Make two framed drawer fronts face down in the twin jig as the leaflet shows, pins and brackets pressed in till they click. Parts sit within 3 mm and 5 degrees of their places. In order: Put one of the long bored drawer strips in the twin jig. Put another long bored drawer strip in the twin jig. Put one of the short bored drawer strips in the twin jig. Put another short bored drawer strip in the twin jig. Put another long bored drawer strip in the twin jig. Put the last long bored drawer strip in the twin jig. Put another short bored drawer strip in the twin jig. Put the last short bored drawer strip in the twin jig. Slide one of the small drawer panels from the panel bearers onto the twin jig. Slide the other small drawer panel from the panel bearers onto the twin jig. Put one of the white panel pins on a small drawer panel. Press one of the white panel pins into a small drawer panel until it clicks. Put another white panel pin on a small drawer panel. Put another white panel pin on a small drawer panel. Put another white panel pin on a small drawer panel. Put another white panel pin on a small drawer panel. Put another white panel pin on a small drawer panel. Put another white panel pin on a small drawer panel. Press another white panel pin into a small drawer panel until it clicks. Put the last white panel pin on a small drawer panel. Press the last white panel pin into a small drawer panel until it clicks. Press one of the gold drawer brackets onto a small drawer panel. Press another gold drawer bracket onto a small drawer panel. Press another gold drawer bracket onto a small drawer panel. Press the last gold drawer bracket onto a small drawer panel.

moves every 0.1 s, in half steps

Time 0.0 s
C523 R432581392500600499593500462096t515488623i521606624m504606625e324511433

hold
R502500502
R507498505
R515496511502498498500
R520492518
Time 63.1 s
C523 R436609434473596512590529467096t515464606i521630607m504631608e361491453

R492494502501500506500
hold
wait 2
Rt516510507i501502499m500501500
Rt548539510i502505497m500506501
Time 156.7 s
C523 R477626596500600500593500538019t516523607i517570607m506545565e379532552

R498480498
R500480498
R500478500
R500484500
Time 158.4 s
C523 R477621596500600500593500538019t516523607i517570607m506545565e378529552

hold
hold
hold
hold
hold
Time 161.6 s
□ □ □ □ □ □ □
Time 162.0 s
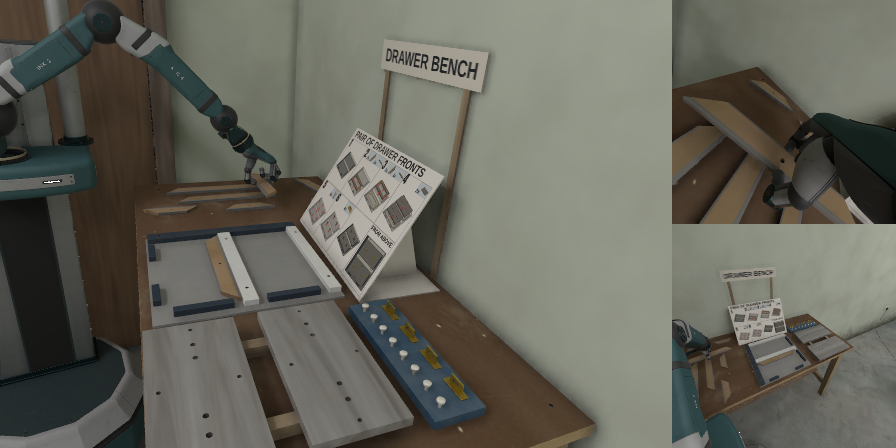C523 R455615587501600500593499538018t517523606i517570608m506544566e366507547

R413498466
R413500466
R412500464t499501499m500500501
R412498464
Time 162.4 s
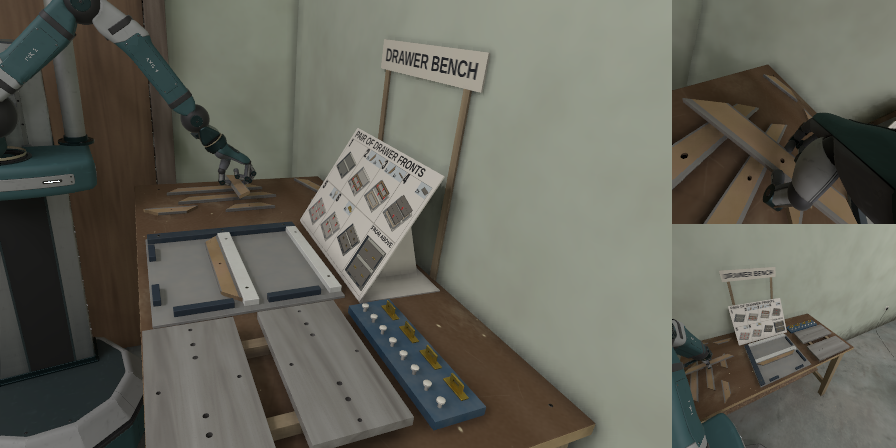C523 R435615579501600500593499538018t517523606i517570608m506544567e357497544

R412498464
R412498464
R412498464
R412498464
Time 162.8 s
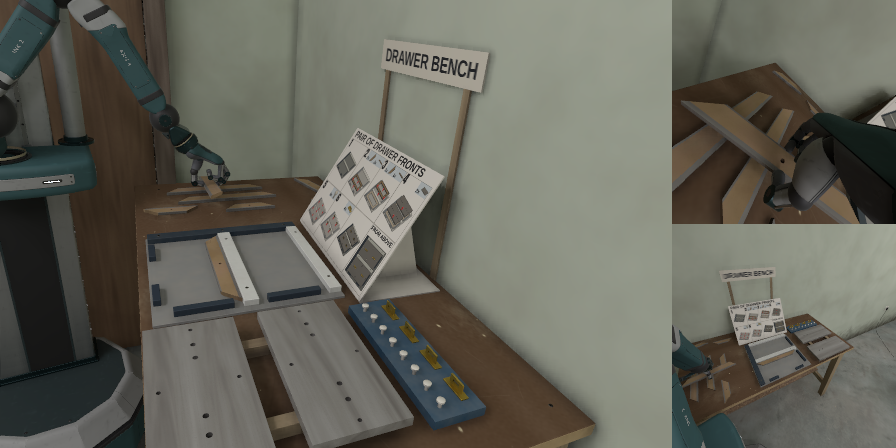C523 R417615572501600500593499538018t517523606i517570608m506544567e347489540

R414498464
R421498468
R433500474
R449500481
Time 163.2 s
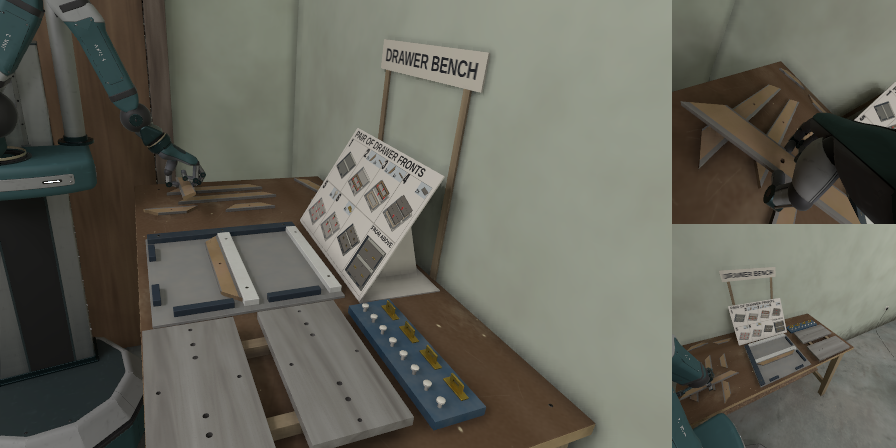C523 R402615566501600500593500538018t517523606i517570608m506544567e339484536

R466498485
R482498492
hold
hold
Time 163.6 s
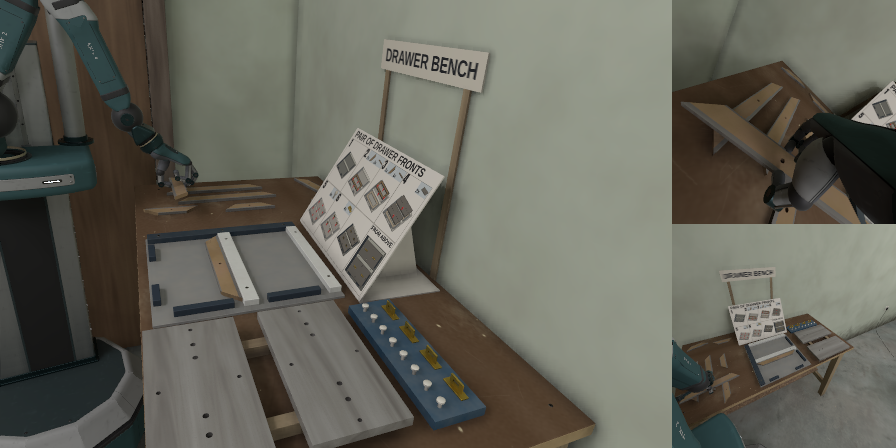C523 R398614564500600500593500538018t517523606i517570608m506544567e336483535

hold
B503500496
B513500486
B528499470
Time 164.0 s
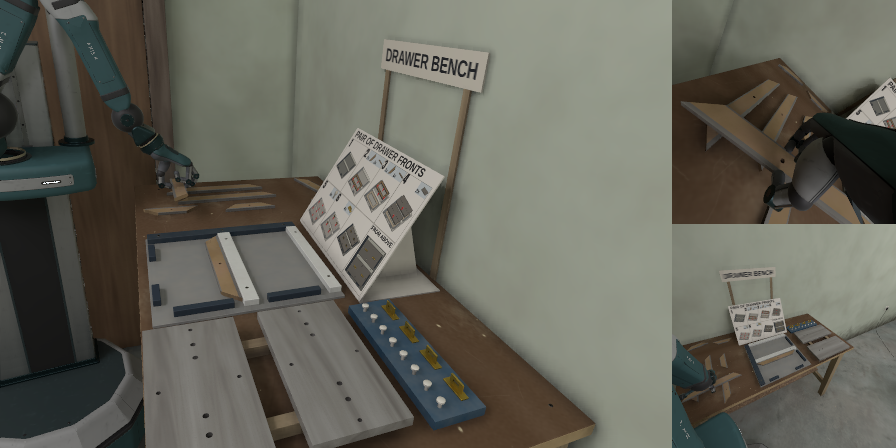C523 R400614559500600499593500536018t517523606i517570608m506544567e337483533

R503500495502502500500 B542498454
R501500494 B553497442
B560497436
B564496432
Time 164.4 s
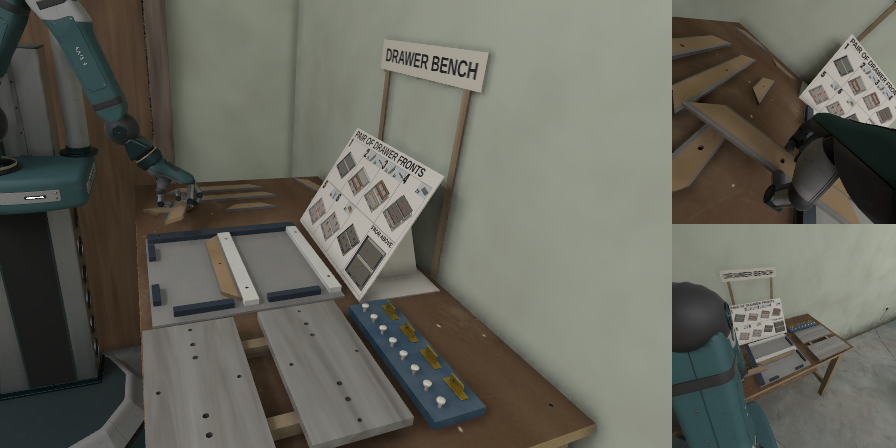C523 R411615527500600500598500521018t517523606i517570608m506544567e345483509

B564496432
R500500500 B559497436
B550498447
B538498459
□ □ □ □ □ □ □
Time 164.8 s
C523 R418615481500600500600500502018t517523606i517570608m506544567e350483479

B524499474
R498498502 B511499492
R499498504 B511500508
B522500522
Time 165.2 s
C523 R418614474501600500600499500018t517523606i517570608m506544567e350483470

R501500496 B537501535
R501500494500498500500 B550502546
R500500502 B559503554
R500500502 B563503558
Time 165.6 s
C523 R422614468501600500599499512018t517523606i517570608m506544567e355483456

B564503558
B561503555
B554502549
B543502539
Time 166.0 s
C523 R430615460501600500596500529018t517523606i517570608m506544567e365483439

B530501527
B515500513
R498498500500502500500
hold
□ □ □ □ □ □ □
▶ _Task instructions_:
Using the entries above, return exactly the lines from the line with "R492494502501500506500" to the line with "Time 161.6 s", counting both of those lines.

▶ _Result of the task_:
R492494502501500506500
hold
wait 2
Rt516510507i501502499m500501500
Rt548539510i502505497m500506501
Time 156.7 s
C523 R477626596500600500593500538019t516523607i517570607m506545565e379532552

R498480498
R500480498
R500478500
R500484500
Time 158.4 s
C523 R477621596500600500593500538019t516523607i517570607m506545565e378529552

hold
hold
hold
hold
hold
Time 161.6 s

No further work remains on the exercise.